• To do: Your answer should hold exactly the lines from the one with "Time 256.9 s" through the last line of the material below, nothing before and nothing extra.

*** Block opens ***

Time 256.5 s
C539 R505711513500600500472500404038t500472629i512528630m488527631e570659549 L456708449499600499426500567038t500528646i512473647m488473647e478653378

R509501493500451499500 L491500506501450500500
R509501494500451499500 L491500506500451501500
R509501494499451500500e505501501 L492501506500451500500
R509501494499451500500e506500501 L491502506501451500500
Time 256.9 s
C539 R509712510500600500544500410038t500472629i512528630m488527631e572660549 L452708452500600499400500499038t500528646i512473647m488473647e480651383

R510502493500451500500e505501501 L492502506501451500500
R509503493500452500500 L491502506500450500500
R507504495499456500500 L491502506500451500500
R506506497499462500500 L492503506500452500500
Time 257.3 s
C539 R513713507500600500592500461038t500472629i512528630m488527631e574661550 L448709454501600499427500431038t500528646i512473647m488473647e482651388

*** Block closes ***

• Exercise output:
Time 256.9 s
C539 R509712510500600500544500410038t500472629i512528630m488527631e572660549 L452708452500600499400500499038t500528646i512473647m488473647e480651383

R510502493500451500500e505501501 L492502506501451500500
R509503493500452500500 L491502506500450500500
R507504495499456500500 L491502506500451500500
R506506497499462500500 L492503506500452500500
Time 257.3 s
C539 R513713507500600500592500461038t500472629i512528630m488527631e574661550 L448709454501600499427500431038t500528646i512473647m488473647e482651388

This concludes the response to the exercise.